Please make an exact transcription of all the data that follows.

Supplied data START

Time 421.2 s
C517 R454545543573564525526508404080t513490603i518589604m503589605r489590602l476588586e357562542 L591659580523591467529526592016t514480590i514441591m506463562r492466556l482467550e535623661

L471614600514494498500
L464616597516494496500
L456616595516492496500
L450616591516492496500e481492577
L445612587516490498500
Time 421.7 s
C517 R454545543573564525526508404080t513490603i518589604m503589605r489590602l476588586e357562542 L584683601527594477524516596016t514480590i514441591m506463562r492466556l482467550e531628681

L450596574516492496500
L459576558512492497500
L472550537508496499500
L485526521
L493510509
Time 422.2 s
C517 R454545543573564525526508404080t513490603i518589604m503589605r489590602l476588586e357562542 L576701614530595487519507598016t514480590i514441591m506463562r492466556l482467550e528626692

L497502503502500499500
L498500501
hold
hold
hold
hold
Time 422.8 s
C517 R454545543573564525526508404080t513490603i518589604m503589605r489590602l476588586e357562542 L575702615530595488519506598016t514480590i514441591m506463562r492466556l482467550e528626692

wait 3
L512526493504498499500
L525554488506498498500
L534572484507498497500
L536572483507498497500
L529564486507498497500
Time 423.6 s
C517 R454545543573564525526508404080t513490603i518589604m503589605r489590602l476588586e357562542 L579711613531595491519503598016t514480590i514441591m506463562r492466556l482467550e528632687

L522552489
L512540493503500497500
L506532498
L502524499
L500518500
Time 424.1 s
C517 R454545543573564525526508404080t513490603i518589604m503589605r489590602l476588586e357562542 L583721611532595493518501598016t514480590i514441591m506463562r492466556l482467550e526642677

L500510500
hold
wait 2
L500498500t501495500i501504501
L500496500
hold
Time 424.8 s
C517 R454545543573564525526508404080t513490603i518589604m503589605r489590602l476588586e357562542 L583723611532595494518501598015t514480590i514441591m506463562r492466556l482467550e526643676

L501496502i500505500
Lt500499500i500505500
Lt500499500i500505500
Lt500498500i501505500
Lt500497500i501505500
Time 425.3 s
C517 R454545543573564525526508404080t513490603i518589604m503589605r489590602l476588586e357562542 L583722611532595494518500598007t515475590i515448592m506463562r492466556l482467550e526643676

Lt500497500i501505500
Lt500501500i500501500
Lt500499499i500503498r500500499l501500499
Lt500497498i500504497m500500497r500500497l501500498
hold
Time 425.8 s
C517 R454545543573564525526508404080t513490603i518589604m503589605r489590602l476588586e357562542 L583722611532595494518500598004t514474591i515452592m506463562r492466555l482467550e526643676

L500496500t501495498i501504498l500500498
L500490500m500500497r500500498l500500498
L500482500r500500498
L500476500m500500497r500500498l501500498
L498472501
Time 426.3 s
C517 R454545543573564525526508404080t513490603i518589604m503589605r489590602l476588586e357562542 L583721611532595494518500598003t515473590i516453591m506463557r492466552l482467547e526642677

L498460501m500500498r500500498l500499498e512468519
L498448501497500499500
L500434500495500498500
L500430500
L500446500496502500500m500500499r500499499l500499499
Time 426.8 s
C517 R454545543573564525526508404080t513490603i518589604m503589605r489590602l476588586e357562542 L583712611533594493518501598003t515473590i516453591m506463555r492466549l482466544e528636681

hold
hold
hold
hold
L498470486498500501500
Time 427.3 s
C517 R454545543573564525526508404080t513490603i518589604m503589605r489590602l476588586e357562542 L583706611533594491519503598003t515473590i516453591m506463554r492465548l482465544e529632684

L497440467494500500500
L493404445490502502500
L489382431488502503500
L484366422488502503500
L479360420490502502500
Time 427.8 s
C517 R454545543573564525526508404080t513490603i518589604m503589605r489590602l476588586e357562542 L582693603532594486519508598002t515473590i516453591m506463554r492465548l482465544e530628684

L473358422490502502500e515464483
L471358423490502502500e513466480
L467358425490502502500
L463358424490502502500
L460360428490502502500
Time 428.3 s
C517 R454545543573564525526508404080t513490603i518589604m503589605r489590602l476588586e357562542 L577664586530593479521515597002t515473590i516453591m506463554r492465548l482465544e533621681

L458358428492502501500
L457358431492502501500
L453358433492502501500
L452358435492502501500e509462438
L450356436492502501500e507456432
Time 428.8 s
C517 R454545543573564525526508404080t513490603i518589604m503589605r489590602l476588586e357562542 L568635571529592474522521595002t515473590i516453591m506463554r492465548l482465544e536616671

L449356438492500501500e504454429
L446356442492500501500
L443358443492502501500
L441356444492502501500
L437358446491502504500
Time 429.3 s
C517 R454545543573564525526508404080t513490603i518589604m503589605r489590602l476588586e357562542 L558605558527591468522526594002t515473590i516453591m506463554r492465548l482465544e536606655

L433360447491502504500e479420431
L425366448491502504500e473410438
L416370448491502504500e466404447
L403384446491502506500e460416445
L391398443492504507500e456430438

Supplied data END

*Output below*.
Time 421.2 s
C517 R454545543573564525526508404080t513490603i518589604m503589605r489590602l476588586e357562542 L591659580523591467529526592016t514480590i514441591m506463562r492466556l482467550e535623661

L471614600514494498500
L464616597516494496500
L456616595516492496500
L450616591516492496500e481492577
L445612587516490498500
Time 421.7 s
C517 R454545543573564525526508404080t513490603i518589604m503589605r489590602l476588586e357562542 L584683601527594477524516596016t514480590i514441591m506463562r492466556l482467550e531628681

L450596574516492496500
L459576558512492497500
L472550537508496499500
L485526521
L493510509
Time 422.2 s
C517 R454545543573564525526508404080t513490603i518589604m503589605r489590602l476588586e357562542 L576701614530595487519507598016t514480590i514441591m506463562r492466556l482467550e528626692

L497502503502500499500
L498500501
hold
hold
hold
hold
Time 422.8 s
C517 R454545543573564525526508404080t513490603i518589604m503589605r489590602l476588586e357562542 L575702615530595488519506598016t514480590i514441591m506463562r492466556l482467550e528626692

wait 3
L512526493504498499500
L525554488506498498500
L534572484507498497500
L536572483507498497500
L529564486507498497500
Time 423.6 s
C517 R454545543573564525526508404080t513490603i518589604m503589605r489590602l476588586e357562542 L579711613531595491519503598016t514480590i514441591m506463562r492466556l482467550e528632687

L522552489
L512540493503500497500
L506532498
L502524499
L500518500
Time 424.1 s
C517 R454545543573564525526508404080t513490603i518589604m503589605r489590602l476588586e357562542 L583721611532595493518501598016t514480590i514441591m506463562r492466556l482467550e526642677

L500510500
hold
wait 2
L500498500t501495500i501504501
L500496500
hold
Time 424.8 s
C517 R454545543573564525526508404080t513490603i518589604m503589605r489590602l476588586e357562542 L583723611532595494518501598015t514480590i514441591m506463562r492466556l482467550e526643676

L501496502i500505500
Lt500499500i500505500
Lt500499500i500505500
Lt500498500i501505500
Lt500497500i501505500
Time 425.3 s
C517 R454545543573564525526508404080t513490603i518589604m503589605r489590602l476588586e357562542 L583722611532595494518500598007t515475590i515448592m506463562r492466556l482467550e526643676

Lt500497500i501505500
Lt500501500i500501500
Lt500499499i500503498r500500499l501500499
Lt500497498i500504497m500500497r500500497l501500498
hold
Time 425.8 s
C517 R454545543573564525526508404080t513490603i518589604m503589605r489590602l476588586e357562542 L583722611532595494518500598004t514474591i515452592m506463562r492466555l482467550e526643676

L500496500t501495498i501504498l500500498
L500490500m500500497r500500498l500500498
L500482500r500500498
L500476500m500500497r500500498l501500498
L498472501
Time 426.3 s
C517 R454545543573564525526508404080t513490603i518589604m503589605r489590602l476588586e357562542 L583721611532595494518500598003t515473590i516453591m506463557r492466552l482467547e526642677

L498460501m500500498r500500498l500499498e512468519
L498448501497500499500
L500434500495500498500
L500430500
L500446500496502500500m500500499r500499499l500499499
Time 426.8 s
C517 R454545543573564525526508404080t513490603i518589604m503589605r489590602l476588586e357562542 L583712611533594493518501598003t515473590i516453591m506463555r492466549l482466544e528636681

hold
hold
hold
hold
L498470486498500501500
Time 427.3 s
C517 R454545543573564525526508404080t513490603i518589604m503589605r489590602l476588586e357562542 L583706611533594491519503598003t515473590i516453591m506463554r492465548l482465544e529632684

L497440467494500500500
L493404445490502502500
L489382431488502503500
L484366422488502503500
L479360420490502502500
Time 427.8 s
C517 R454545543573564525526508404080t513490603i518589604m503589605r489590602l476588586e357562542 L582693603532594486519508598002t515473590i516453591m506463554r492465548l482465544e530628684

L473358422490502502500e515464483
L471358423490502502500e513466480
L467358425490502502500
L463358424490502502500
L460360428490502502500
Time 428.3 s
C517 R454545543573564525526508404080t513490603i518589604m503589605r489590602l476588586e357562542 L577664586530593479521515597002t515473590i516453591m506463554r492465548l482465544e533621681

L458358428492502501500
L457358431492502501500
L453358433492502501500
L452358435492502501500e509462438
L450356436492502501500e507456432
Time 428.8 s
C517 R454545543573564525526508404080t513490603i518589604m503589605r489590602l476588586e357562542 L568635571529592474522521595002t515473590i516453591m506463554r492465548l482465544e536616671

L449356438492500501500e504454429
L446356442492500501500
L443358443492502501500
L441356444492502501500
L437358446491502504500
Time 429.3 s
C517 R454545543573564525526508404080t513490603i518589604m503589605r489590602l476588586e357562542 L558605558527591468522526594002t515473590i516453591m506463554r492465548l482465544e536606655

L433360447491502504500e479420431
L425366448491502504500e473410438
L416370448491502504500e466404447
L403384446491502506500e460416445
L391398443492504507500e456430438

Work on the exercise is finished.